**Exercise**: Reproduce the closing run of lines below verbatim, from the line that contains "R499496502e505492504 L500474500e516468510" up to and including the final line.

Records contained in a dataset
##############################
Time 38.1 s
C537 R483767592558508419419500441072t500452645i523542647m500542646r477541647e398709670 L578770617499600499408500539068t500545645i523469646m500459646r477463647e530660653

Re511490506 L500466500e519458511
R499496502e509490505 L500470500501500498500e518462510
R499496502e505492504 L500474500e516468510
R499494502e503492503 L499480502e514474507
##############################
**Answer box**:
R499496502e505492504 L500474500e516468510
R499494502e503492503 L499480502e514474507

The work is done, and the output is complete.